Thus, the GUI5 of the fuel tank inventory management system 1 provides the operator with the last day of the safe delivery window and the stored current fuel quantity, and the predicted fuel quantity stored at the end of each day within the safe delivery window of the fuel storage tank 102 of the gas station 100, through the status screen displayable in the GUI 5. Each status screen (e.g., status screens 200, 300, and 400, which may be presented via GUI 5) provides information regarding the status of the fuel levels in the different fuel storage tanks 102 of the gas station 100 at the current time, or predicted at a particular future time. By selecting for display different ones of the status screens (e.g., status screens 200, 300, and 400), the operator can scroll forward and backward in time and easily understand how the amount of fuel stored in the different storage tanks 102 at the fueling station 100 will change in addition to their respective safe delivery windows, thus enabling the operator to request and schedule a desired fuel and amount of fuel delivery at the appropriate time (preferably within the safe delivery windows of fuel in the respective storage tanks 102).

The operator may then use the GUI5 to request and schedule one or more fuel deliveries of the desired quantity of different fuels within each safe delivery window by selecting the order button 212.

An example of the GUI5 using the fuel tank inventory management system 1 will now be described with reference to fig. 3 to 5.

In the illustrated example, the gas station 100 has entered into a fuel supply contract with the fuel supplier, requires a fuel delivery notice throughout the day, and only allows selection of a delivery day, not time. As a result, in the example shown, if a fuel order is placed on a particular day, the earliest day that fuel delivery can be requested and executed will be two days later, i.e., one day after the day the order is placed, and the order can be delivered at any time on the requested delivery day. As a result, to avoid the risk of the fuel storage tank 102 being depleted to a level below the predetermined minimum, an order would have to be placed two days before the end of the safe delivery window to ensure delivery occurs before the end of the safe delivery window. The length of the delay between placing an order for fuel delivery and delivering the ordered fuel is generally determined by the delivery deadline of the fuel supplier and may be determined by practical considerations related to the location of the gas station 100. The length of this delay will be known to any particular gas station 100 and recorded in the location specific property information 12 stored in the data storage 3.

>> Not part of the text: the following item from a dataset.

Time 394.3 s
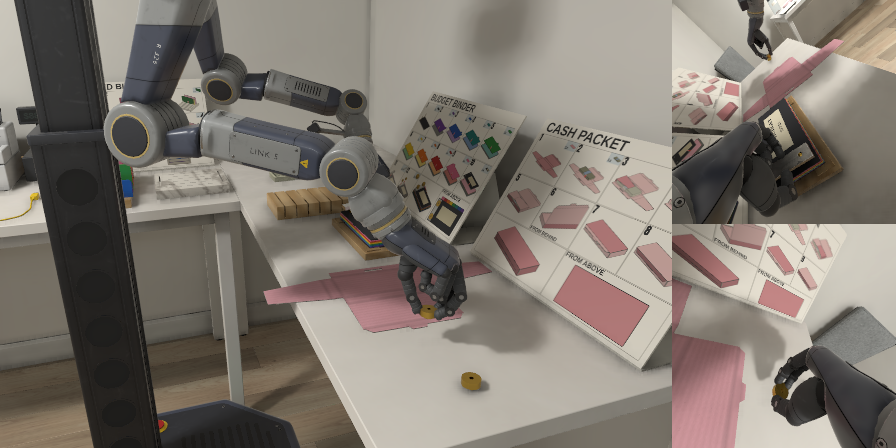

The fuel storage tank inventory management system 1 is arranged to alert a user when any fuel storage tank 102 is nearing the end of its respective safe delivery window and it is imperative that the tank be refilled with ordered fuel in order to avoid the fuel storage tank 102 becoming empty and no longer capable of supplying fuel. To this end, the system 1 compares the calculated safe delivery window length for each fuel storage tank 102 with a predetermined threshold value for the known delay length of fuel delivery recorded in the site specific property information 12 stored in the data store 3. If it is determined that any of the fuel storage tanks 102 has a safe delivery window equal to or shorter than the stored fuel delivery delay length, the indicated safe delivery window value 203 of the fuel storage tank 102 is highlighted in the status screens 200, 300, 400 displayed on the GUI5 to attract the attention of the user thereto.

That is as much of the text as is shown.